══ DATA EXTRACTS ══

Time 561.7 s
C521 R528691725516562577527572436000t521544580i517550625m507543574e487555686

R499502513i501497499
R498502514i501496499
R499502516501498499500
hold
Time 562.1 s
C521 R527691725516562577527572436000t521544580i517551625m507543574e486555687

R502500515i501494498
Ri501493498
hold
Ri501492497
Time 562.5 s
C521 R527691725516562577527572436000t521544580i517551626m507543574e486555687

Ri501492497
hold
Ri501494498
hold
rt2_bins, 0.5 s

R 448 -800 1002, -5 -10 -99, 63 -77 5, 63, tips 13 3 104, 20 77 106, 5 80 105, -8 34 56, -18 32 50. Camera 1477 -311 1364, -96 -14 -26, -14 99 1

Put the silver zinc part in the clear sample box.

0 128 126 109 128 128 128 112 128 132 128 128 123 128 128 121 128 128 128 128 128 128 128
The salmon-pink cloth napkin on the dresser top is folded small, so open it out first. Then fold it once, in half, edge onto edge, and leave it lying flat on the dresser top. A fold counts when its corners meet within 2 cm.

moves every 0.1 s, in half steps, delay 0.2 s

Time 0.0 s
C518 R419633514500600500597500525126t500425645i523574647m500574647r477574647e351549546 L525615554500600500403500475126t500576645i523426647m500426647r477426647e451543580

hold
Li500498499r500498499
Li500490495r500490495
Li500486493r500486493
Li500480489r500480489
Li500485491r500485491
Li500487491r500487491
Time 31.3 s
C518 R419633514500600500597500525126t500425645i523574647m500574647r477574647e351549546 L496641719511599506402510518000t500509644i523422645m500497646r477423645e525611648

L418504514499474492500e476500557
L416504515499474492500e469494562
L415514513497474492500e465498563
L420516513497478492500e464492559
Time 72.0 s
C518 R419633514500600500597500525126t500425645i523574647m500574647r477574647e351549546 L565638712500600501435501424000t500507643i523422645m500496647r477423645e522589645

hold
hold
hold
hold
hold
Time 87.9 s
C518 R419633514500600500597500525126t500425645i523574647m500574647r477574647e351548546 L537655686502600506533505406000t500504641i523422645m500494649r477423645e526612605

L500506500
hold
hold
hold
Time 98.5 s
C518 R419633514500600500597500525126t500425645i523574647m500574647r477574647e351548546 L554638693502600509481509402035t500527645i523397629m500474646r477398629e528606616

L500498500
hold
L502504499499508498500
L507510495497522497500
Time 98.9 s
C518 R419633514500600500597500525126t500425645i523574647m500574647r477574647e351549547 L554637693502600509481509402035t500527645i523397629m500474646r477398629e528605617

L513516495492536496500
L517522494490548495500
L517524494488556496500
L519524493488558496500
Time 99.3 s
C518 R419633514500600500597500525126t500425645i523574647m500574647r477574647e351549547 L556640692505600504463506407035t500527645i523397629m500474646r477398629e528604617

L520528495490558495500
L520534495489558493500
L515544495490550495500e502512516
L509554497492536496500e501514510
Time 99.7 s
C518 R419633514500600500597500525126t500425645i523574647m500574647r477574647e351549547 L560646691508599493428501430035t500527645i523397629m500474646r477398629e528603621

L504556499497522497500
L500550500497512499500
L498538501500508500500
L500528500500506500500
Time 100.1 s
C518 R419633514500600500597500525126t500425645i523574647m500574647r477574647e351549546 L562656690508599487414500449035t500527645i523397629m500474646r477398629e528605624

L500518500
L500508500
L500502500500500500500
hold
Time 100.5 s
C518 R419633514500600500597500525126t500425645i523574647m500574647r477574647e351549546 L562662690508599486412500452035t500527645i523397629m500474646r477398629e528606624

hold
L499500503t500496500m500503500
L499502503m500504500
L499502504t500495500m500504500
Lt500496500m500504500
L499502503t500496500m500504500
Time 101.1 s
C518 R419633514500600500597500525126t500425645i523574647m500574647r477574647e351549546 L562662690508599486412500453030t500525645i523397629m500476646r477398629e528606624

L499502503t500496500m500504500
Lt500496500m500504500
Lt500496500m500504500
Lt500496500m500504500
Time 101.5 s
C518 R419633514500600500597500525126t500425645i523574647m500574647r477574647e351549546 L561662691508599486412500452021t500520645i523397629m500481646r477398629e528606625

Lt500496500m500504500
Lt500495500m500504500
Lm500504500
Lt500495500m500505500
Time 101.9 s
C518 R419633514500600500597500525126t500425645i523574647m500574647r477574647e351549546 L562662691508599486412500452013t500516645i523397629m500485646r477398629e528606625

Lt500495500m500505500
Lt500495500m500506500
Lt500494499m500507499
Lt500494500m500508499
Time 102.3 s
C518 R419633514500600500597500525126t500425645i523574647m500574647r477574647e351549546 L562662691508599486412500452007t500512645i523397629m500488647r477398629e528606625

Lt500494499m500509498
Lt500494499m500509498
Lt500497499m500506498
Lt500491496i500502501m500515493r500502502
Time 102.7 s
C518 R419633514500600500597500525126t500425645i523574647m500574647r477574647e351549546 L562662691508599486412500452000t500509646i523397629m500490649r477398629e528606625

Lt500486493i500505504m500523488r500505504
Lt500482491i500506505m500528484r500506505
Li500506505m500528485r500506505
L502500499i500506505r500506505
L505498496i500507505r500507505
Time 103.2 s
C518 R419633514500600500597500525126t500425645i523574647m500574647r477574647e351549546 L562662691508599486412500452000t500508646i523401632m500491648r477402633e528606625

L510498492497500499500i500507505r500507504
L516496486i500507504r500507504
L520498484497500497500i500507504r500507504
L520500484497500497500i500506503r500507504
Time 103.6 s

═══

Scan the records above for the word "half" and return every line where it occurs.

The salmon-pink cloth napkin on the dresser top is folded small, so open it out first. Then fold it once, in half, edge onto edge, and leave it lying flat on the dresser top. A fold counts when its corners meet within 2 cm.
moves every 0.1 s, in half steps, delay 0.2 s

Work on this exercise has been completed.